Paws in car safety for Kiwi dogs

Research conducted in association with State Insurance has revealed just two out of 25 popular dog harnesses safely restrain pets in collisions; but only one is available to buy online in New Zealand.

State tested a range of dog harnesses from different manufacturers at its Research Centre in Sydney and found 23 out of 25 failed to adequately restrain life-sized and correctly-weighted dog dummies in simulated impacts, even at speeds as low as 35km/h.

Robert McDonald, Research Manager for State, said: “An effective harness is critical when travelling with a pet as it keeps the animal safe and restrained and avoids the driver being distracted while driving with the animal moving around inside the vehicle. In a collision, an unrestrained pet also has the potential to injure the other passengers in the vehicle.”

The two restraints that passed the tests were the Purina Roadie and the Sleepypod Clickit Utility dog harnesses. However, only the Clickit Utility harness is available to 
buy online in New Zealand.  While the Roadie harness can be bought in Australia, Purina could not confirm when it will be available for purchase in New Zealand. 

Robert said the tests proved how an unsecured pet travelling on the back seat of a car can hit the dashboard with enough force to cause serious injury to the animal, even at a low speeds.  “Most people using the commonly available harnesses are doing so in a genuine attempt to keep their pets safe,” he said. “However our testing has unfortunately shown that most harnesses, while effective at restraining pets, are not safety devices and do little to prevent injury in a common low speed crash.”

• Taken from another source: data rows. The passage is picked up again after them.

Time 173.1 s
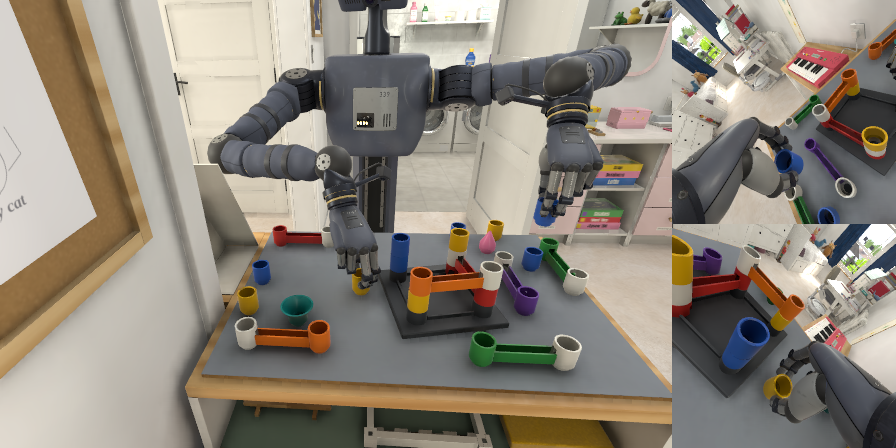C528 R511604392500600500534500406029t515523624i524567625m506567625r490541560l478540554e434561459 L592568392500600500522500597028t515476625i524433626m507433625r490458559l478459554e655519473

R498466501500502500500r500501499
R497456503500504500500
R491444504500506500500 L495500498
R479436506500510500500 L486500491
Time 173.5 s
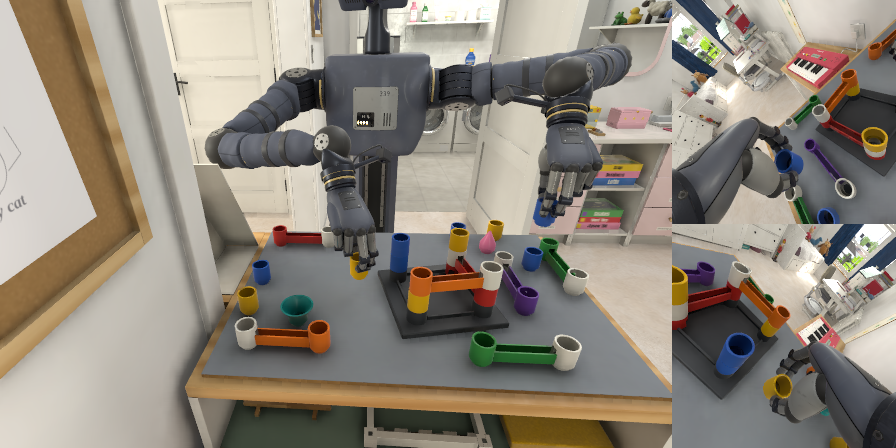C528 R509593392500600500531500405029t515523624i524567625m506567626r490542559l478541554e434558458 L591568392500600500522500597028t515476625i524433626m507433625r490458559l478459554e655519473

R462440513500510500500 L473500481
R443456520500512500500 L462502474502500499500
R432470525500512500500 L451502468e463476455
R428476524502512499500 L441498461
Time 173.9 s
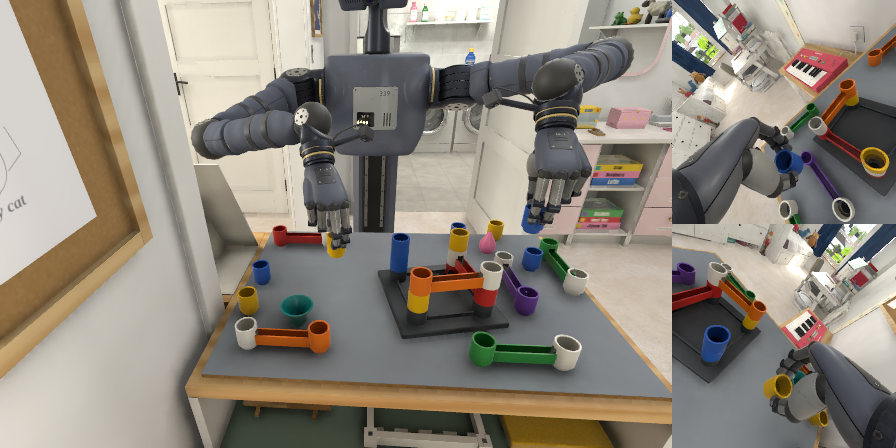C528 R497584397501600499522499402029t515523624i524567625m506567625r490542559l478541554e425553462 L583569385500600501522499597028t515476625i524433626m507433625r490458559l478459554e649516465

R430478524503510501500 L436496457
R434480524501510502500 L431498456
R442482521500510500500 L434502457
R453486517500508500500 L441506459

“Many dogs weigh over 20kg with some over 50kg. The Purina Roadie harness proved effective at restraining dogs up to 35kg, while the more expensive Sleepypod Clickit harness tested to be more suitable for larger animals. Just as you restrain a child in the car, we want to urge all dog owners to consider these results and ensure their furry friend is secured safely when travelling in the car.”

Tests were conducted by dropping weighted harnesses at speeds of up to 35km/h.  The in-car testing was conducted using a specially modified crash test car at speeds of up to 20km/h.

Bob Kerridge, Executive Director of SPCA Auckland, said independent tests such as those carried out by State prove only a limited number of harnesses appear to be effective and accordingly consumers should be careful in their selection.

He said: “Although in principle such restraints are a precautionary method of ensuring the safety of both dogs and passengers in cars, some products offered for this purpose do not work effectively, and in general dogs do not accept such restraints making their use difficult.”

“We would certainly encourage the sale of proven products only, in the interests of safety, and would support those products that are proven to be effective. However persuading the dogs to accept them is another matter”.

Footage of the test collisions is also available on IAG NZ’s YouTube channel.

Top five results for dog car harnesses tested

 Harness  Result
 Purina Roadie  Pass
 Sleepypod Clickit  Pass
 Animates Car Safety Harness  Fail
 Black Dog Car Harness  Fail
 Masterpet 2 in 1 Car Harness  Fail
 Rudducks Car Harness  Fail


4 responses to “Paws in car safety for Kiwi dogs

  1. Thanks for sharing this very informative post. I think a lot of people forget that their pets can also get hurt in accidents. They’re apart of the family and deserve to travel safely. The clips were a nice addition.

    • Hi – thanks for your question. You can find a full list of all the harnesses tested at the bottom of the article. Six different brands of harness were tested with several different sizes within the each brand but the wording in the story can be interpreted to mean that there were 25 different brands tested. I hope that makes sense and is helpful.